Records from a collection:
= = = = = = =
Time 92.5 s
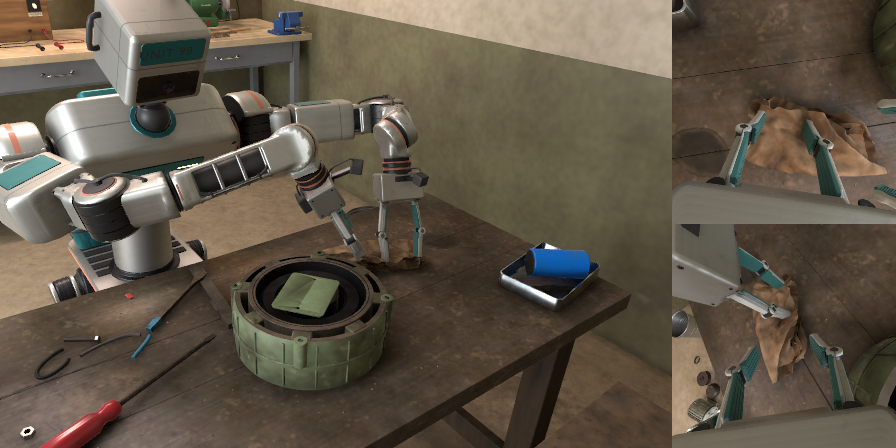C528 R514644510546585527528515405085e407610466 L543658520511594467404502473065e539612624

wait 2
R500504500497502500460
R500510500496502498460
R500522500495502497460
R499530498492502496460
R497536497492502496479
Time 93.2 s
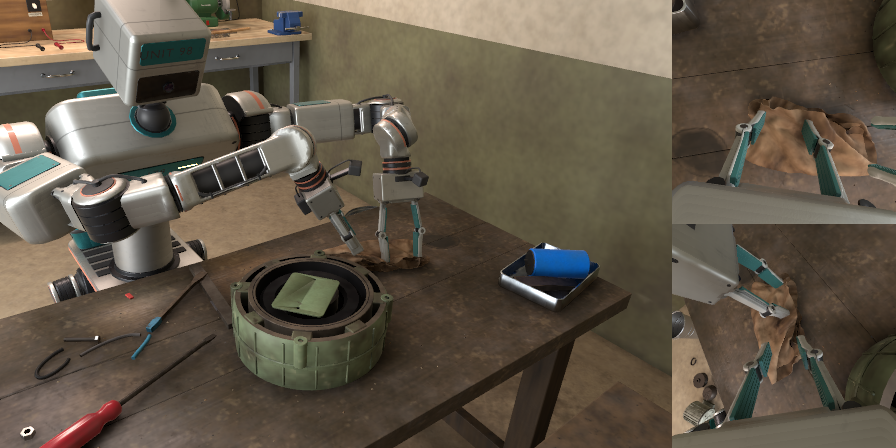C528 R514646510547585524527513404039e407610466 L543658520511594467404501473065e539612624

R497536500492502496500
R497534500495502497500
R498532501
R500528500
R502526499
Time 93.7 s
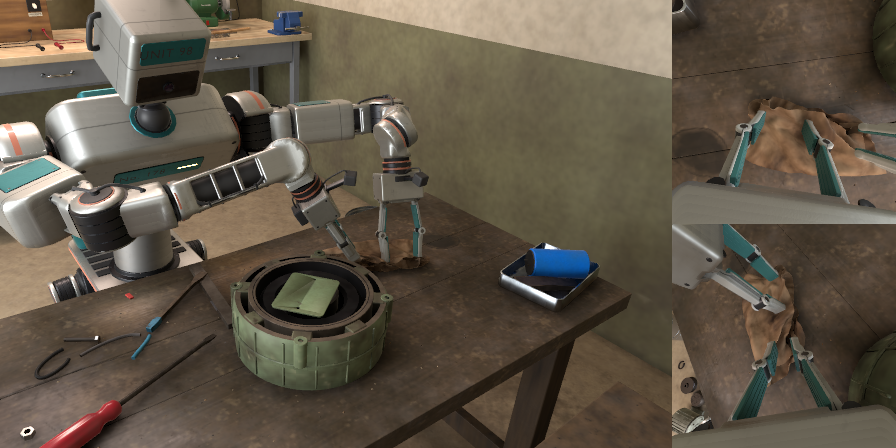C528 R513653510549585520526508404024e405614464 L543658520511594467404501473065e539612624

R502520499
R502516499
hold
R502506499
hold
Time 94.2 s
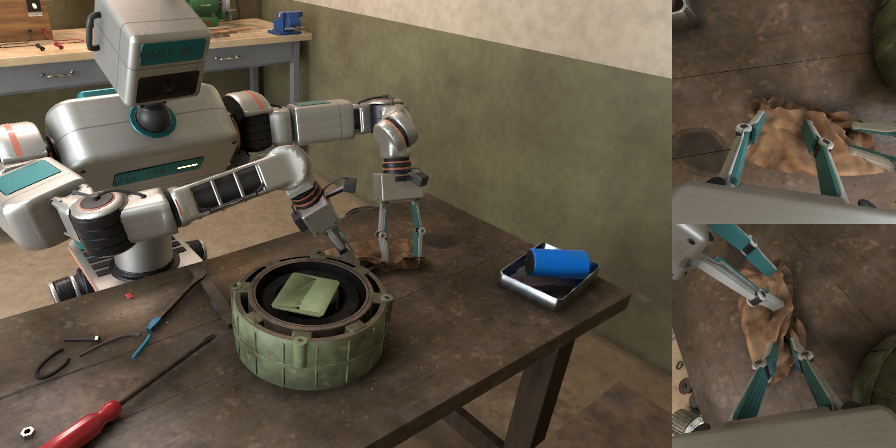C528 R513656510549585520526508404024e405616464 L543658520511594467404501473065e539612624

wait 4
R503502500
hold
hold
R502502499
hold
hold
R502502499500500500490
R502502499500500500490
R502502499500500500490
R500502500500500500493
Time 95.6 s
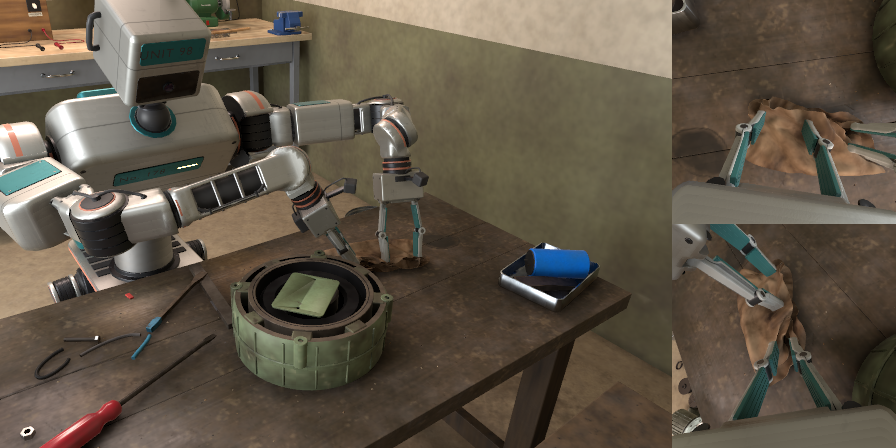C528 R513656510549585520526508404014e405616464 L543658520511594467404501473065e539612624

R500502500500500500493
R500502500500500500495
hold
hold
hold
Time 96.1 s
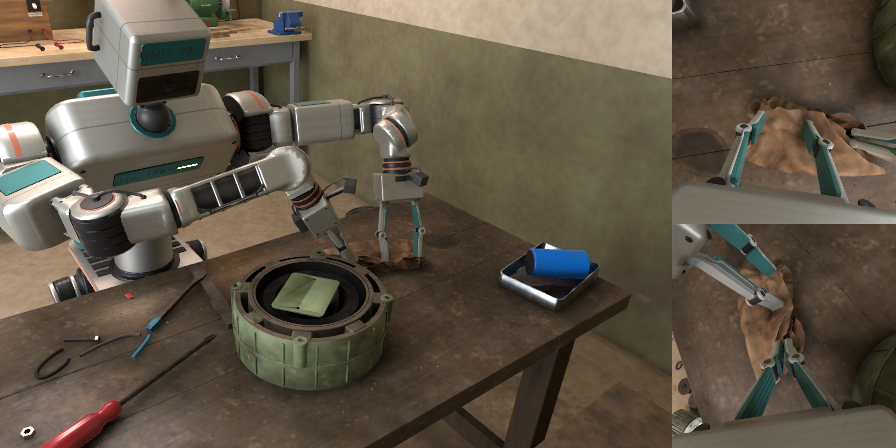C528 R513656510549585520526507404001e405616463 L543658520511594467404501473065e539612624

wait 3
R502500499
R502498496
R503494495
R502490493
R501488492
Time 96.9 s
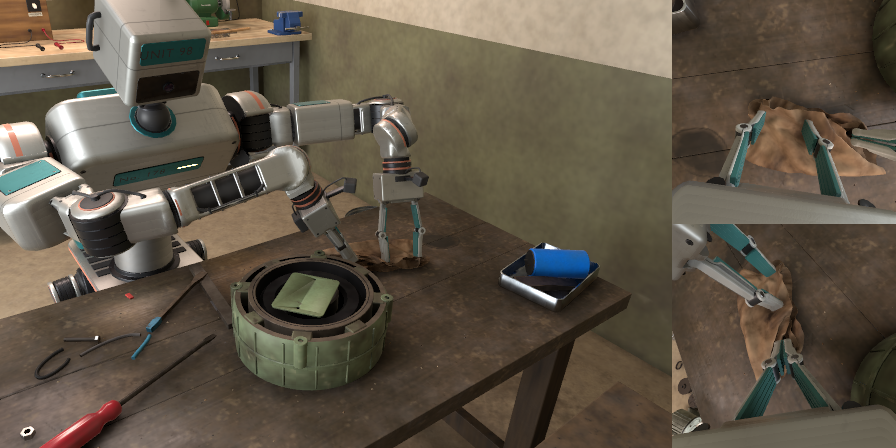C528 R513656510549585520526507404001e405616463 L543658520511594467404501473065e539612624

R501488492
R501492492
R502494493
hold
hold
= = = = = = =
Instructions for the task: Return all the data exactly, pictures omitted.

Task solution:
Time 92.5 s
C528 R514644510546585527528515405085e407610466 L543658520511594467404502473065e539612624

wait 2
R500504500497502500460
R500510500496502498460
R500522500495502497460
R499530498492502496460
R497536497492502496479
Time 93.2 s
C528 R514646510547585524527513404039e407610466 L543658520511594467404501473065e539612624

R497536500492502496500
R497534500495502497500
R498532501
R500528500
R502526499
Time 93.7 s
C528 R513653510549585520526508404024e405614464 L543658520511594467404501473065e539612624

R502520499
R502516499
hold
R502506499
hold
Time 94.2 s
C528 R513656510549585520526508404024e405616464 L543658520511594467404501473065e539612624

wait 4
R503502500
hold
hold
R502502499
hold
hold
R502502499500500500490
R502502499500500500490
R502502499500500500490
R500502500500500500493
Time 95.6 s
C528 R513656510549585520526508404014e405616464 L543658520511594467404501473065e539612624

R500502500500500500493
R500502500500500500495
hold
hold
hold
Time 96.1 s
C528 R513656510549585520526507404001e405616463 L543658520511594467404501473065e539612624

wait 3
R502500499
R502498496
R503494495
R502490493
R501488492
Time 96.9 s
C528 R513656510549585520526507404001e405616463 L543658520511594467404501473065e539612624

R501488492
R501492492
R502494493
hold
hold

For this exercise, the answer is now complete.